Depending on that answer I'd put the code somewhere, and post the link here;
I'd like to
avoid having people sending me patches, because they're certain to conflict
sooner or
later, and I'm already a bit short on time anyway.
Regards,
Phil
1: http://gcc.gnu.org/ml/gcc/2008-03/msg00410.html
2: http://marc.info/?l=gcc&m=123272618027709&w=2
--
Versioning your /etc, /home or even your whole installation?
Try fsvs (fsvs.tigris.org)!
--
Versioning your /etc, /home or even your whole installation?

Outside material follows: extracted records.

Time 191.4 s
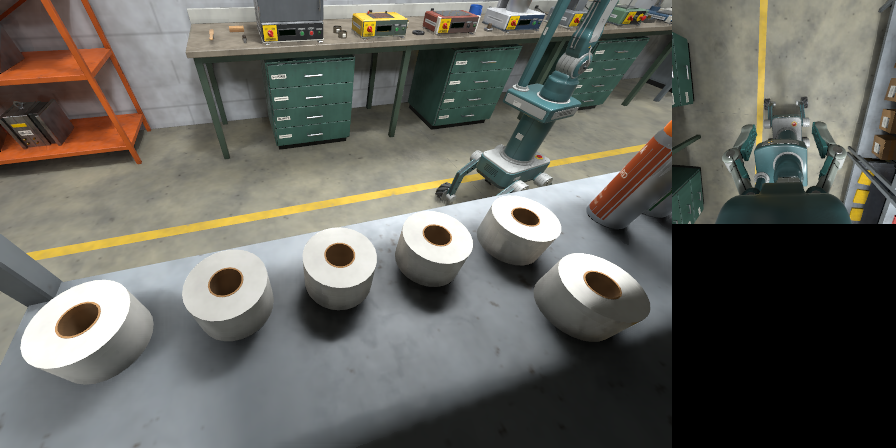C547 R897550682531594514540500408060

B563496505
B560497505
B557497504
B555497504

Try fsvs (fsvs.tigris.org)!
Redundancy Remover
==================
(C)opyright 2009 by Ph. Marek, philipp <%40> marek.priv.at
Released under the GPLv3.
What is this?
=============
RR is a set of scripts to find duplicated code in binary files (like
executables and shared objects), and to eliminate them by translating the
assembler output of gcc before it's being converted to object code.
And this works?
===============
Yes, it does. See test results below.
I chose to test FSVS because
- it's my pet project, and so I know exactly how to compile it;
- it has extensive tests, which I can use to verify the translation;
- it's of a representative size.
A bigger (partly done) test is with libgcj9; see below, too.
How does this work?
===================
Please see the POD documentation in the rr-translate perl script.
Note about the savings
======================
The values given by the script are just predictions for perfect
translations, which won't be really seen.
FSVS results
============
The compilation took a bit more than twice as long; without translation
14.8 sec to 35.2 sec.
The prediction was 2424 bytes, the real size difference 2128 bytes (0.8%):
size:
text data bss dec hex filename
259824 7960 11136 278920 44188 fsvs
257696 7960 11136 276792 43938 fsvs.translated
Linux kernel results
====================
I ran this on my custom linux kernel:
text data bss dec hex filename
4651138 2149868 6551208 13352214 cbbd16 /usr/src/linux/vmlinux
and got a prediction of about 37kB:
max savings: 159513
real savings approximate 37917 bytes.
Writing files to /tmp.
645 files written.
In real life a bit less is to be expected; but 32kB should be possible.
libgcj9 results
===============
As I didn't have the sources available (at this moment), I only looked at
the analyse results.
I took /usr/lib/libgcj.so.90 from debian:
libgcj9-0 4.3.3-3 Java runtime library for use with gcj
-rw-r--r-- 1 root root 46903400 31. Jän 05:23 /usr/lib/libgcj.so.90
which, I believe, is one of the best cases, because it includes a high
number of functions, where tail packing (;-) can be done.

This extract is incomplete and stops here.